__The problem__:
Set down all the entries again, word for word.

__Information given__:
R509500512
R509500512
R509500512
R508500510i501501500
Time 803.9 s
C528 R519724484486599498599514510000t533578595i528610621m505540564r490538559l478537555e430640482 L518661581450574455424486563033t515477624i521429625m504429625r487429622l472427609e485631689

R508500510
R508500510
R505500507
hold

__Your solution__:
R509500512
R509500512
R509500512
R508500510i501501500
Time 803.9 s
C528 R519724484486599498599514510000t533578595i528610621m505540564r490538559l478537555e430640482 L518661581450574455424486563033t515477624i521429625m504429625r487429622l472427609e485631689

R508500510
R508500510
R505500507
hold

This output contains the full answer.